Überlebende, die in Trümmern und Aschebergen nach ihrem Hab und Gut suchten, Plünderer auf Raubzügen: Nachdem der Vesuv im Jahr 79 n. Chr. ausgebrochen war und Pompeji verschüttet hatte, kehrten manche frühere Einwohner zurück, um zu retten, was zu retten ist. Doch was passierte dann? Lange ging die Forschung davon aus, dass die zerstörte Stadt verlassen blieb und schlicht vergessen wurde – für mehr als 1500 Jahre.
Neue Grabungsarbeiten im südlichen Teil Pompejis zeigen nun jedoch: Offenbar siedelten sich nach der Katastrophe wieder Menschen in der zerstörten Stadt an. Zu diesem Schluss kommt ein Team von Forschenden um den Archäologen und Direktor der Ausgrabungsstätte Gabriel Zuchtriegel. Das Pompeji nach dem Vulkanausbruch 79 n. Chr. "war weniger eine Stadt als vielmehr ein prekäres, graues Siedlungsgebiet, eine Art Zeltlager mit Hütten, die zwischen den noch erkennbaren Ruinen der ehemaligen Stadt Pompeji aus dem Boden schossen", schreiben die Wissenschaftlerinnen und Wissenschaftler in der neuen Ausgabe des E-Journals "Scavi di Pompei".

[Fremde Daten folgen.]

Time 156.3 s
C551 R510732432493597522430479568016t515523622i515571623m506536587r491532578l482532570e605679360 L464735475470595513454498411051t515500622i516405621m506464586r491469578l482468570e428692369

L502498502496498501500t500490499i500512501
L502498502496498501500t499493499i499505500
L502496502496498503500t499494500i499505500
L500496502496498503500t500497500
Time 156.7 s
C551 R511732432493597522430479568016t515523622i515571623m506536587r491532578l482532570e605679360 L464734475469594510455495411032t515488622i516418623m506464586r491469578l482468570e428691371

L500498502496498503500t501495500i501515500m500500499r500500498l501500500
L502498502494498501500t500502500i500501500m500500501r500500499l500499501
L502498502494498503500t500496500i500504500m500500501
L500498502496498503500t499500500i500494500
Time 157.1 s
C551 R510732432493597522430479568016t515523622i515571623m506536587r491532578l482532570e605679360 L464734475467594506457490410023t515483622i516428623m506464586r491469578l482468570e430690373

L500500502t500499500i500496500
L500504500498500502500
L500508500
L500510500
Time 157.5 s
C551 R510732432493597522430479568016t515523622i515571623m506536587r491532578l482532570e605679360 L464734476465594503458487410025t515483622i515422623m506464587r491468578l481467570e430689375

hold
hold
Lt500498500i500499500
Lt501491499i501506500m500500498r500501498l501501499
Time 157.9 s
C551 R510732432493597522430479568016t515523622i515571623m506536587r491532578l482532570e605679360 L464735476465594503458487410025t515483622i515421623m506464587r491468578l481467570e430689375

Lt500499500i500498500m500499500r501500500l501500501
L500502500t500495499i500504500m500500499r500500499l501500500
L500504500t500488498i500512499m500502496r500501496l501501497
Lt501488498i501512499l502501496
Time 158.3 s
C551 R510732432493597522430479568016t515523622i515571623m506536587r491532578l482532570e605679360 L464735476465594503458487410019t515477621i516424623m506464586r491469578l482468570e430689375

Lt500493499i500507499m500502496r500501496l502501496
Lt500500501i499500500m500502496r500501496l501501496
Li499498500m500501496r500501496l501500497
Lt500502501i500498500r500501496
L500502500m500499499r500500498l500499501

Erst im 5. Jahrhundert wurde Pompeji komplett aufgegeben
Demnach hätten sich Menschen auf den Überresten der oberen Stockwerke niedergelassen und Räume, die ursprünglich im Erdgeschoss gelegen hatten, zu Kellern umfunktioniert. Darauf deuten auch archäologische Funde hin: Die Forschenden haben Spuren von Öfen und Mühlen in Pompeji gefunden, die aus der Zeit nach dem Vulkanausbruch stammen.
Dass diese erneute Besiedelung der Stadt erst jetzt deutlicher zum Vorschein kommt, hat der Studie zufolge einen einfachen Grund: Grabungen finden seit Mitte des 18. Jahrhunderts in Pompeji statt. Dabei suchten die frühen Archäologen vor allem nach wertvollen Kunstgegenständen in den Ruinen – und beseitigten die Spuren der Menschen, die nach dem Vulkanausbruch nach Pompeji zurückgekehrt waren.

Wann und von wem genau die Stadt wiederbesiedelt wurde, lässt sich zwar noch nicht sagen. Denkbar sei aber, dass es sich dabei um frühere Einwohner handelte, die schlicht über keine Mittel verfügten, sich anderswo ein neues Leben aufzubauen, oder auch um Obdachlose aus anderen Regionen. Sie könnten in der Stadtruine zunächst eine Chance gesehen haben, in dem Schutt auf wertvolle Gegenstände zu stoßen – und dann dauerhaft dort wohnen geblieben sein.
Eine funktionierende Infrastruktur und Dienstleistungen wie in organisierten römischen Städten konnte sich in diesem Pompeji, das wohl einer aschigen Wüste ähnelte, aber nicht entwickeln. Die Forschenden beschreiben die Lebenssituation der Menschen als improvisiert und anarchisch.
Daran änderte sich auch nichts, als Kaiser Titus, der bis 81 n. Chr. lebte, eingriff. Er entsandte zwei Konsuln an den Golf von Neapel, die den Wiederaufbau von Pompeji und dem ebenfalls zerstörten Herculaneum in geordnete Bahnen lenken sollten. Zudem waren sie dafür zuständig, das Vermögen von Vulkanopfern ohne Erben zu verwalten und geschädigten Gemeinden zukommen zu lassen.
Erst im 5. Jahrhundert wurde Pompeji komplett aufgegeben, vermutlich nach einem weiteren verheerenden Vulkanausbruch, der sogenannten Pollena-Eruption im Jahr 472.